Analysis of Functional Annotation (AFA). Heat-map showing AFA results for KEGG pathways. Color-coded values correspond to absolute values of base 10 logarithms of raw P-values from the Wilcoxon rank sum test. Vertical blue lines show the same data as a histogram value for each color intensity. All pathways shown proved to be enriched in at least one comparison (adjusted P-value < 0.05). Rows were clustered using Euclidian distance and the average clustering method; columns were not reordered. Several pathways showed significant results changes in all comparisons, although different sets of genes proved to be responsible for the enrichment, while a number of pathways (i.e.
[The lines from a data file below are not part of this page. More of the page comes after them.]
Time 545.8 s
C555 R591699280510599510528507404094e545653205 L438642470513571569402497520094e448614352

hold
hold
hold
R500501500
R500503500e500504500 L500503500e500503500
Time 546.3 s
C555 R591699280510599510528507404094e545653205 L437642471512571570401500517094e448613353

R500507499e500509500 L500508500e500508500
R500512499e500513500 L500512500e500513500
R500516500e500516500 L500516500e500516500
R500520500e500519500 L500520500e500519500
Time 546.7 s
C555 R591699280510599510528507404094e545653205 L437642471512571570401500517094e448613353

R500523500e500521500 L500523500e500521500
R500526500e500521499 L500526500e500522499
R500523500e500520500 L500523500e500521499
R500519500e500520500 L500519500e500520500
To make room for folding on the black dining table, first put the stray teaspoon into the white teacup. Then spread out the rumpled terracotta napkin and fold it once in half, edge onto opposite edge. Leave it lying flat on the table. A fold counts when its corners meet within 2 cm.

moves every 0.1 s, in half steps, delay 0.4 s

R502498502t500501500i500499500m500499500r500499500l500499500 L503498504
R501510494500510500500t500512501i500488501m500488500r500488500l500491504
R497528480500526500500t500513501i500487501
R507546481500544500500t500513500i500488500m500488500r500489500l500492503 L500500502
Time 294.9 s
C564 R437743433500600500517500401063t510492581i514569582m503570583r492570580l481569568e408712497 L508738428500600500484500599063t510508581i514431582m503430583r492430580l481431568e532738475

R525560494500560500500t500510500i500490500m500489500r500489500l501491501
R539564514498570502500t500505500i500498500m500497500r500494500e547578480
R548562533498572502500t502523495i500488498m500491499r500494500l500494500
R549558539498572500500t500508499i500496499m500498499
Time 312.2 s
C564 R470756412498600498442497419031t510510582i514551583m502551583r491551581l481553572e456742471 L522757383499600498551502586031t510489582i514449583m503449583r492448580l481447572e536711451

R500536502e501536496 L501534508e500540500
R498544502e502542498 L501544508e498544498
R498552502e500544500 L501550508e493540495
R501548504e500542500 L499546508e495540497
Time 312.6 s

Keratan sulfate biosynthesis) proved to be enriched in a subset of the contrasts considered (see Supplementary Tables A–C for genes involved and analysis of additional functional scopes, including Gene Ontology).

Figure 4

Comparison between laboratory model samples and primary small cell lung cancer (SCLC) specimens. (A) Venn diagram showing the number of differentially expressed genes (adjusted P-value < 0.005) in direct comparisons among primary xenografts (XG), the matched cell lines (CL), the xenografts obtained from these cell lines (CLX) and the group of primary SCLC. A group of 543 genes proved to be differentially expressed between all laboratory model groups (XG, CL, and CLX) and the primary SCLC. This group of genes accounts for genes expressed in cell types present only in primary tumors, such as genes expressed in lymphocytes, stromal cells present in the primary SCLC, and represent the difference in complexity between specimens obtain in vivo with respect to the laboratory models. A number of genes proved different between each group (XG, CL, and CLX) and the primary SCLC: only 91 genes were differentially expressed between XG and SCLC, while 174 were genes differentially expressed between CL and CLX and SCLC. (B) Hierarchical clustering of all pairwise squared correlations between individual samples, based on gene expression levels after barcode-RMA and quantile normalization. Individual primary Small Cell Lung Cancer (SCLC, cyan), primary xenografts (XG, purple), cell lines (CL, green), and xenografts from these cell lines (CLX, blue) are shown. Correlations were computed using all genes (181) that proved to be differentially expressed (adjusted P-value < 0.05) in any comparison between XG, CL, and CLX and that were present in all platforms. Overall the primary xenografts (XG) proved to be more correlated with the primary SCLC than any other sample. Among primary xenografts (XG), the LX22 sample proved to be more correlated to primary SCLC than to its derivative CL and CLX. (C) Multidimensional scaling plot showing the relationships among all individual SCLC, XG, CL, and CLX samples. SCLC are shown in cyan, XG in purple, CL in green, and CLX in blue. The XG samples from LX22 patient proved to be the most similar to primary SCLC samples than to its derivative CL and CLX.

Figure 5

Validation of gene expression genes in the primary SCLC xenograft model. Expression levels in derivative cell lines (CL) and secondary xenografts (CLX) were compared to those in the corresponding primary xenograft, and are shown as the mean of paired data from all three xenograft lines (n=6). Error bars indicate standard errors. Genes selected from the microarray data (shown on the x axis) were upregulated (A) or downregulated (B) relative to expression in the primary xenograft samples. (C) Heat map expression analysis of BCL2-related genes in SCLC models. The RNA samples are listed as columns, and the genes in rows. The color scale represents the level of expression from low (blue) to high (orange).